An equilateral triangle of side n is divided into n² equilateral triangles of side 1 by lines parallel to the sides. Initially, all the sides of all the small triangles are painted blue. Three coins A, B, C are placed at vertices of the small triangles. Each coin in turn is moved a distance 1 along a blue side to an adjacent vertex. The side it moves along is painted red, so once a coin has moved along a side, the side cannot be used again. More than one coin is allowed to occupy the same vertex.
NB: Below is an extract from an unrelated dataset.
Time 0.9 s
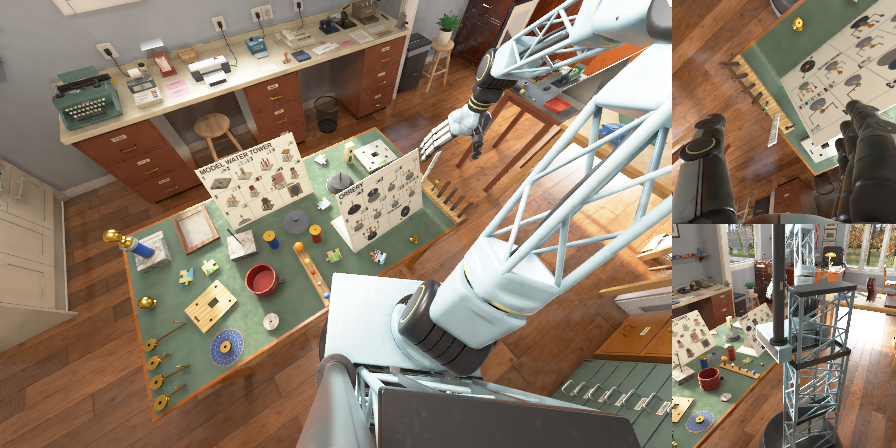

The coins are moved repeatedly in the order A, B, C, A, B, C, ... . Show that it is possible to paint all the sides red in this way.

Solution

We use induction. It is obvious for n = 1 and 2 - see diagram above. Note that A, B, C start and end at vertices of the large triangle.

Now assume that for n we can find a solution with A, B, C starting and ending at the vertices of the large triangle. Take n+1. We start with the paths shown which bring A, B, C to A', B', C' at the vertices of a triangle side n-1. Now by induction we can continue the paths so that we bring A, B, C, back to the vertices of that triangle after tracing out all its edges. Finally, note that for each of the points A', B', C' there is a path length 2 over untraced segments to a vertex of the large triangle. So we get a solution for n+1 and hence for all n.

Problem B3

A₁, A₂, ... , A_n are points in the plane. A non-zero real number k_i is assigned to each point, so that the square of the distance between A_i and A_j (for i ≠ j) is k_i + k_j. Show that n is at most 4 and that if n = 4, then 1/k₁ + 1/k₂ + 1/k₃ + 1/k₄ = 0.

Solution

Suppose we have four points A, B, C, D with associated numbers a, b, c, d. Then AB² = a + b, AC² = a + c, so AB² - AC² = b - c. Similarly, DB² - DC² = b - c, so AB² - AC² = DB² - DC². Let X be the foot of the perpendicular from A to BC, and Y the foot of the perpendicular from D to BC. Then AB² - AC² = (AX² + XB²) - (AX² + XC²) = XB² - XC². Similarly for D, so XB² - XC² = YB² - YC². Hence X = Y, so AD is perpendicular to BC. Similarly, BD is perpendicular to AC, and CD is perpendicular to AB. Hence D is the (unique) orthocenter of ABC. So n <= 4.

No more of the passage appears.